Ex-Movie Exec Loses Free Speech Case Against Police

     PASADENA, Calif. (CN) – A former bank and Hollywood executive lost his appeal against a police union he claimed smeared him after he accused two Los Angeles Police Department officers of excessive force.
     The Ninth Circuit Court of Appeals on Monday affirmed a jury’s verdict against Brian Mulligan and in favor of the Los Angeles Police Protective League, a police union.
     “The First Amendment of the Constitution protects citizens from attempts by government officials to chill their speech. One question presented by this case is whether that same constitutional guarantee also requires those officials to remain silent when accused of misconduct, lest they risk liability for unlawful retaliation. We conclude that it does not,” U.S. Circuit Judge Richard Clifton wrote for a three-judge panel.
     In early 2013, Brian Mulligan sued the Los Angeles Police Protective League and the City of Los Angeles for $20 million. He claimed they had acted in concert to discredit him as a drug addict after he filed an administrative claim against LAPD officers James Nichols and John Miller over a May 2012 incident.
     The two sides report the incident very differently, according to Clifton’s 19-page opinion. Mulligan said that the officers took him to a motel against his will. After he escaped, the officers encountered him a second time, hitting him in the face with a baton, jabbing him in the back and slamming his face into the ground, he said.
     But the officers said they took Mulligan to the motel because he seemed confused and asked them to let him “sleep it off,” according to the court’s opinion. Later, the officers say they found him running down the street, screaming and trying to open car doors. The officers said Miller used his baton after Mulligan charged at them.
     Mulligan detailed his allegations against the police in a press conference, then said the police published a press release claiming he was addicted to the synthetic drug, bath salts.
     Soon after, Mulligan’s current employer, Deutsche Bank, fired him. Before that, Mulligan had also served as an executive at Universal Pictures and Fox Television.
     The police officers said Mulligan had visited a Glendale police station only days before the incident asking if it was lawful to use bath salts. The union later posted a press release that included an embedded police recording of Mulligan’s conversation at the station.

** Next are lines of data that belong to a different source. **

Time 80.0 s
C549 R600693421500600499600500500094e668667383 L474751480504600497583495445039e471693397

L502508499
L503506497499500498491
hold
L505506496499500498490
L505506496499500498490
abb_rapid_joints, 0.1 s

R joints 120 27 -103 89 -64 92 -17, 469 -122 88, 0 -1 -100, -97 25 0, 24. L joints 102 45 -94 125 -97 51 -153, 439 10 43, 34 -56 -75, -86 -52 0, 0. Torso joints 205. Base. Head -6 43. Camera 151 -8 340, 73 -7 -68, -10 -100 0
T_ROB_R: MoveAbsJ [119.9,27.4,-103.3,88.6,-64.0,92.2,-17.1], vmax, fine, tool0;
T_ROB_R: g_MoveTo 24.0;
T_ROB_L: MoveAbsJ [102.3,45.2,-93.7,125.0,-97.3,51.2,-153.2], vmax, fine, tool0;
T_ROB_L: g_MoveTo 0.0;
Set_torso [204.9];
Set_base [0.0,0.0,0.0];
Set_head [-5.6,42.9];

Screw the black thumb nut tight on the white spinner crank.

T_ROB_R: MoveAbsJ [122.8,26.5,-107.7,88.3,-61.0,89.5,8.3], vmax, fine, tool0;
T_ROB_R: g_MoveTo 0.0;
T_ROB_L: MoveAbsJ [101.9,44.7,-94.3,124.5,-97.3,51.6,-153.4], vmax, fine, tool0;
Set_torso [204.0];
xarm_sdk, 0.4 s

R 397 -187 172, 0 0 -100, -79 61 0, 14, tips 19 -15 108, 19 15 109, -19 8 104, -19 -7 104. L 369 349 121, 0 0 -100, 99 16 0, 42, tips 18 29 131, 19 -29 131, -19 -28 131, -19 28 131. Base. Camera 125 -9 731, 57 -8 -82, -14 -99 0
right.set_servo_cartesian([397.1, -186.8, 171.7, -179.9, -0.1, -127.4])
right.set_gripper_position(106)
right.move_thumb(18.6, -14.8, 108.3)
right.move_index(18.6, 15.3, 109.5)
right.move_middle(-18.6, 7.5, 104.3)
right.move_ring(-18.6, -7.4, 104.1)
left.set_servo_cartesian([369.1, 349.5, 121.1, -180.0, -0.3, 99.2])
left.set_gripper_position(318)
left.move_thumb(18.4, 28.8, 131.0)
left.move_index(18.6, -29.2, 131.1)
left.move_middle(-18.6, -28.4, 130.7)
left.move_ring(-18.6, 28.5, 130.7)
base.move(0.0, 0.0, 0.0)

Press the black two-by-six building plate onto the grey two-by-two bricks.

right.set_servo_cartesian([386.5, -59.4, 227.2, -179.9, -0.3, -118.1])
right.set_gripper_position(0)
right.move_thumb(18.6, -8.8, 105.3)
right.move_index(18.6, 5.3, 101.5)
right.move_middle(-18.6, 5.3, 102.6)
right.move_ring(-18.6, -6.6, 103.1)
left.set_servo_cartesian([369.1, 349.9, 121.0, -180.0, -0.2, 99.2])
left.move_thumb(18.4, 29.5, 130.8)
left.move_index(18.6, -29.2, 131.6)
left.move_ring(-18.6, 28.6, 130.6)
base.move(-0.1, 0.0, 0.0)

     The union argued that its speech responding to Mulligan’s claims against the officers was protected. But in seeking to persuade the Ninth Circuit to reverse the jury verdict, Mulligan contended that public officials should not be afforded the same First Amendment protections as citizens.
     Clifton disagreed.
     “That viewpoint would cripple the ability of state actors to play a part in public discourse,” he wrote. “It is well established that public employees and officials retain rights to free speech.”
     In an unrelated case, Nichols is currently facing criminal charges that he sexually assaulted four women while on duty. Mulligan tried to persuade the court it should consider evidence of the claims against Nichols, who has also faced several civil lawsuits. But Clifton said they are irrelevant.
     “The accusations that Nichols had sexually assaulted vulnerable women involved conduct distinct from the excessive force allegations at issue in Mulligan’s case,” Clifton wrote.
     The court also ruled against Mulligan on his police negligence and negligent supervision claims.
     Former union spokesman Eric Rose said in an email that he was pleased with the court’s decision.
     “One cannot hold a high-profile news conference accusing public officials of misconduct and threaten those same public officials with liability for unlawful retaliation if they respond to those allegations. As the Ninth Circuit wrote in no uncertain terms, the First Amendment constitutional guarantee of free speech applies to public officials as well as citizens,” Rose said.
     Mulligan’s attorney, Skip Miller of Miller Barondess, said that his client would pursue another appeal.
     “I think the decision is wrong,” Miller wrote in an email.
     Circuit Judge Sandra Ikuta and U.S. District Judge Frederic Block joined Clifton’s opinion.